Com mais de 12 mil seguidores em seu perfil no Instagram, Evilla Pacheco já sente o peso de lidar com os odiadores. “No começo, eu sofria muito hater (ódio). Quando engordava, criavam perfis fakes pra falar que eu tava acima do peso e o mesmo acontecia quando eu emagrecia demais. Se eu tivesse um posicionamento político que não agradasse, criavam mais fakes para me xingar. Parei de me expor politicamente porque adoeci de tanto ódio que recebi”, relata. 

Atualmente, o conteúdo da blogueira aborda “sustentabilidade, autoconhecimento, autoestima e fashionismo” e, eventualmente, ela é atacada por pessoas que se sentem intimidadas pelos temas. “Parece meio utópico abordar esses assuntos quando, por vezes, as redes sociais acabam sendo mais tóxicas do que produtivas. Mas se eu passo um bom tempo do meu dia no Instagram, então tento ao menos consumir e transmitir conteúdos relevantes”, esclarece.
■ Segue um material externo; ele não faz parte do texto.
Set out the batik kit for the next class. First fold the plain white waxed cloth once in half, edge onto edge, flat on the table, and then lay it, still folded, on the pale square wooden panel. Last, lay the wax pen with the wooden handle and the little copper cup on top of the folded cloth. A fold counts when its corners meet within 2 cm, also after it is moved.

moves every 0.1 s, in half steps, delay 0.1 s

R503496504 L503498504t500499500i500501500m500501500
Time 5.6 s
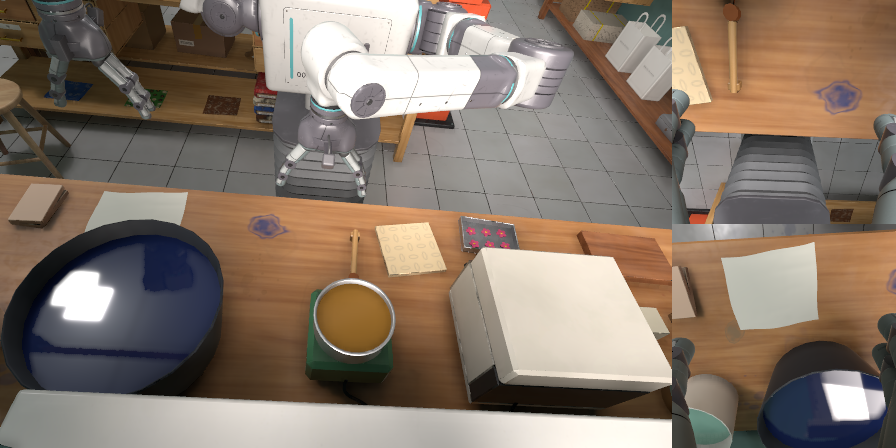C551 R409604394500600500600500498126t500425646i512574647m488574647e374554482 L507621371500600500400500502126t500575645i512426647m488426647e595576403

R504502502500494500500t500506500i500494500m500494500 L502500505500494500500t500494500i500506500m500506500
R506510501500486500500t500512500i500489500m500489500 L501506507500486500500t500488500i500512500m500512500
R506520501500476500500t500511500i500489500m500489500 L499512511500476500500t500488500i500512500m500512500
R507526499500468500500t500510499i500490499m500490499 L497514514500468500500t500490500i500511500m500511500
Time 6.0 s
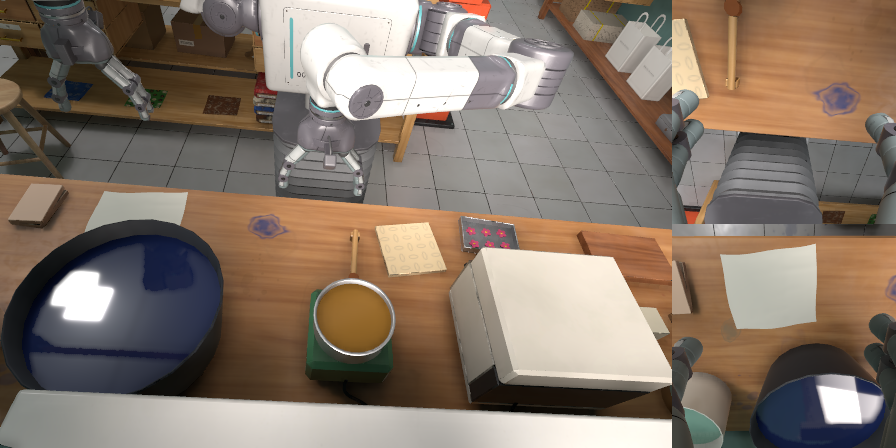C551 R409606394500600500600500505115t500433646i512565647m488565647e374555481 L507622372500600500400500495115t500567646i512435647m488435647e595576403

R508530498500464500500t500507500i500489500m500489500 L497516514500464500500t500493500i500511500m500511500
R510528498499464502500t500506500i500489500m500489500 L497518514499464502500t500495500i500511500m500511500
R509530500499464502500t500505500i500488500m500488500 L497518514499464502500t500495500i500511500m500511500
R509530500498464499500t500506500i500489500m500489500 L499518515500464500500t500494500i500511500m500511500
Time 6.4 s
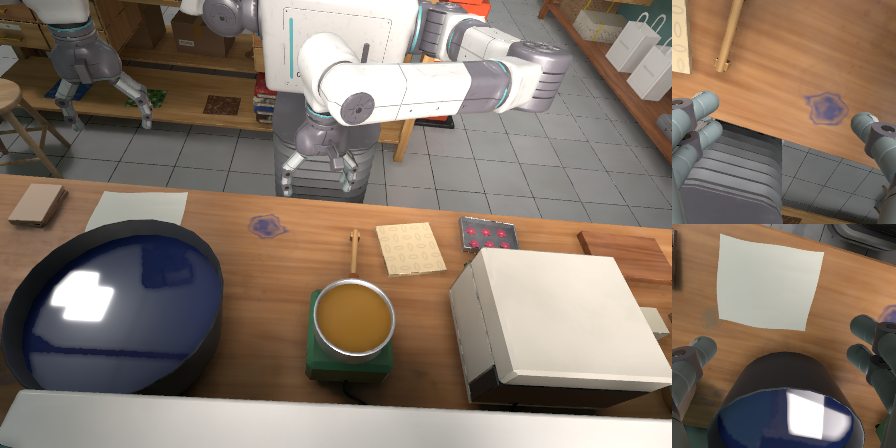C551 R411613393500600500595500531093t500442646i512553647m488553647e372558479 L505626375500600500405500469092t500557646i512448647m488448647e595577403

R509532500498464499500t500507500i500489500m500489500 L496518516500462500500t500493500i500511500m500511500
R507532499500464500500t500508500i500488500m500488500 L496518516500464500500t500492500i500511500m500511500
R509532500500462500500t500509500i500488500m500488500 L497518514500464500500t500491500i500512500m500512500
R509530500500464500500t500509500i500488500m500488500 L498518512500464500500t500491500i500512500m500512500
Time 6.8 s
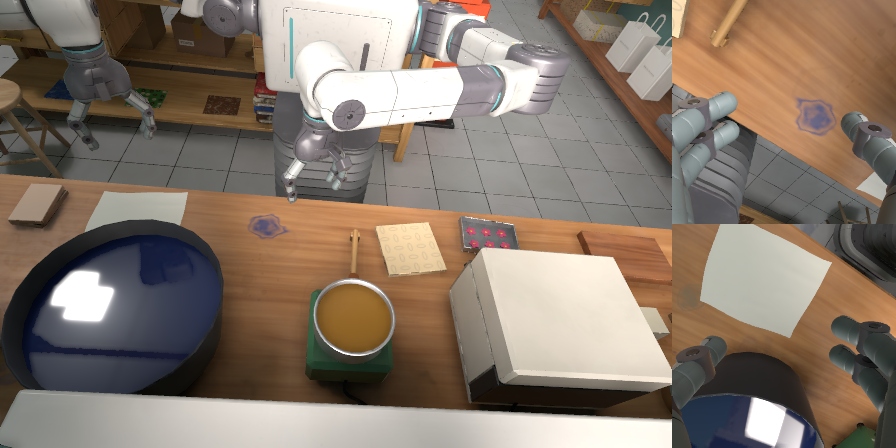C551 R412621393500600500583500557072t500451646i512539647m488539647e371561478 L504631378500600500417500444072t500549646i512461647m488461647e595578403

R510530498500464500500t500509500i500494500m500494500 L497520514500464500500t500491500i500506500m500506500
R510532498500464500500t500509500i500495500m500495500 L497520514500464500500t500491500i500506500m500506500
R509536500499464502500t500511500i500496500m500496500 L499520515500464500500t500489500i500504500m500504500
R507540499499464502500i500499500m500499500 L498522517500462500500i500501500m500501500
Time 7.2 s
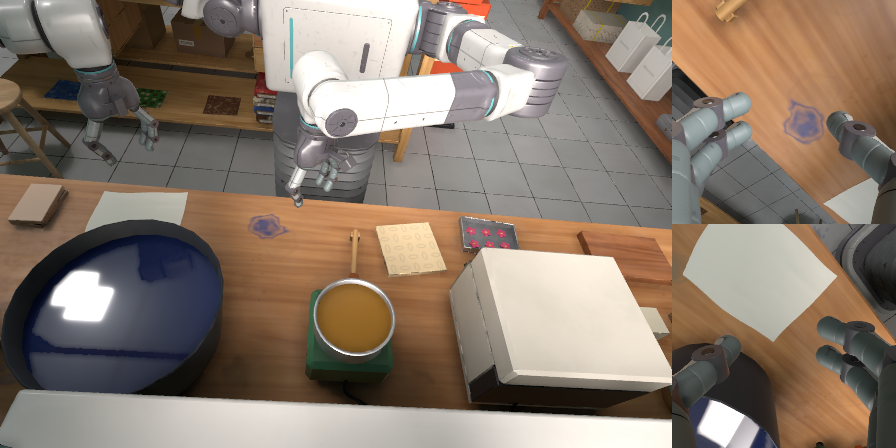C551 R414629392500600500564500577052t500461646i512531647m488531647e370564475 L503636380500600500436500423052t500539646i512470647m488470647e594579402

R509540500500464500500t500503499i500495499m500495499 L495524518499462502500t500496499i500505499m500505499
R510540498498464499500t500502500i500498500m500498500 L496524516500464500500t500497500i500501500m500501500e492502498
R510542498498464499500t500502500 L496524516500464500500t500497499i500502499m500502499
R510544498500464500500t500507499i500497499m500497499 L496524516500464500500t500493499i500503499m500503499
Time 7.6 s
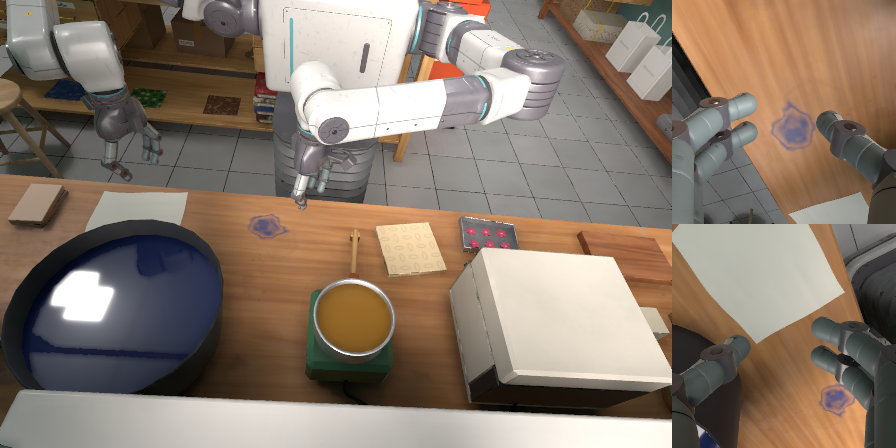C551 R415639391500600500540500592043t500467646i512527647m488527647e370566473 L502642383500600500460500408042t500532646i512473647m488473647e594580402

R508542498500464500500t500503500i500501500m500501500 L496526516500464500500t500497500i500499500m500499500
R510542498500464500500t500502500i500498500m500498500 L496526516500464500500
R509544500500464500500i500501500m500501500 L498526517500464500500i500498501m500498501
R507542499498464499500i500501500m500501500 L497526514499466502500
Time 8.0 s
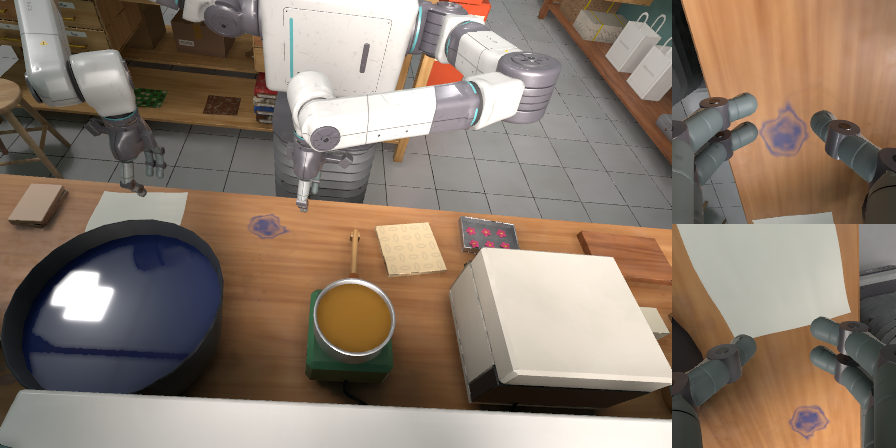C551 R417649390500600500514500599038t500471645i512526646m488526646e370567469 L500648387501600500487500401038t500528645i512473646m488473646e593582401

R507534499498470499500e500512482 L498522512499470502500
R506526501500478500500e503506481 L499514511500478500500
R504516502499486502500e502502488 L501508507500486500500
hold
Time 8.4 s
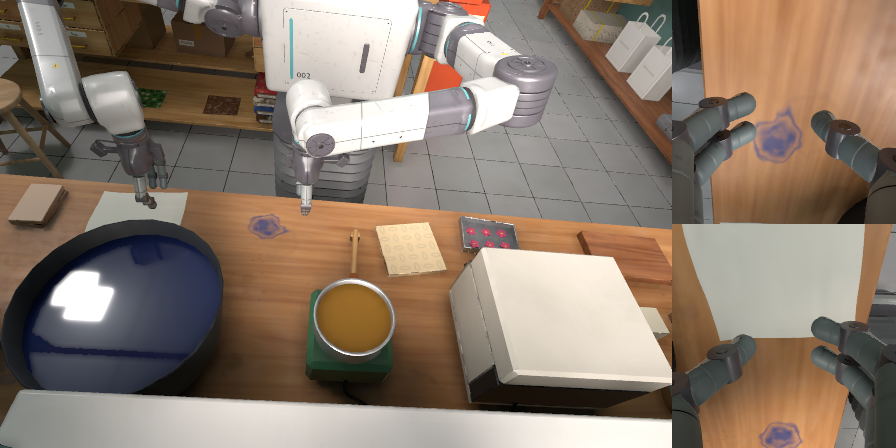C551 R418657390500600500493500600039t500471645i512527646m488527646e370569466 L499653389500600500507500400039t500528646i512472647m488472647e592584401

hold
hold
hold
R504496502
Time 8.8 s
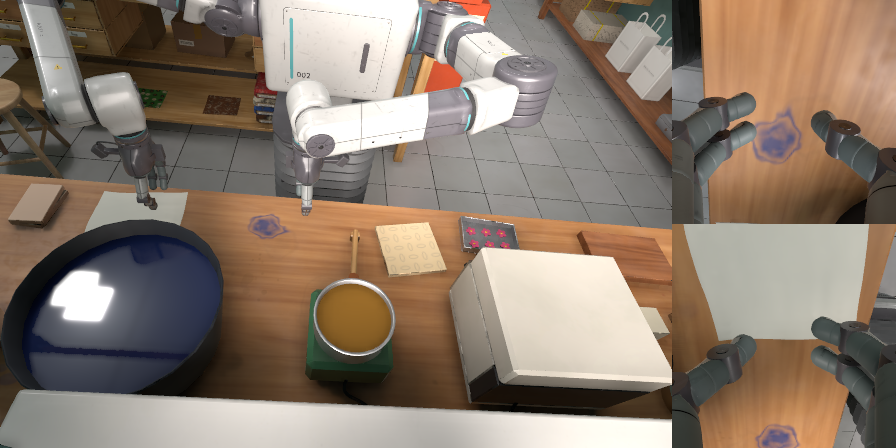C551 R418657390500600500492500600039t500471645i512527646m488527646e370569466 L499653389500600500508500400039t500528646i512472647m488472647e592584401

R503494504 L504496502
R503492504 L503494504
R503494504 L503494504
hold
Mesmo após ser vítima dos ataques virtuais, Evilla não desistiu da profissão. “Agora eu estou voltando a produzir conteúdo aos poucos. Percebo que a maioria das pessoas me seguem porque gostam de mim ou porque gostam de acompanhar meu estilo de vida, com isso sobra pouco espaço para o hate escancarado. Agora, se alguém não gosta de mim, das minhas ideias ou do meu jeito de ser, guarda para si. Não sei se isso vai permanecer assim, mas de um ano pra cá, eu recebo mais carinho do que patada, e estou curtindo muito essa vibe mais tranquila. Agora estou na vibe beach lifestyle (modo de vida mais leve e com contato com a natureza), principalmente”, comenta.

Evilla usa todas as ferramentas disponíveis no Instagram para criar conteúdo. Reprodução Instagram.

Embora crie conteúdo digital há mais de três anos, a internet não é sua única fonte de renda. “Definitivamente, eu não consigo viver financeiramente apenas com o meu trabalho nas redes sociais. Eu até poderia, mas ainda não me dediquei o suficiente para isso. E penso constantemente se eu quero ou não me concentrar exclusivamente nisso, porque você pode até ganhar muito dinheiro quando vive em função do Instagram, mas para isso a sua saúde mental tem que estar muito blindada”, pondera.

Apesar de não ter muitos lucros com o trabalho digital, Evilla já recebe presentes de marcas e recompensas que considera mais valiosas que o dinheiro. “Em 2017 eu já ganhava mimos, mas não levava tão a sério. Até que eu comecei a ser abordada em lugares aleatórios por meninas que elogiavam o meu posicionamento e pediam para tirar fotos comigo.  Aí, eu percebi que tinha fãs e pessoas que acompanham o meu trabalho”, relata.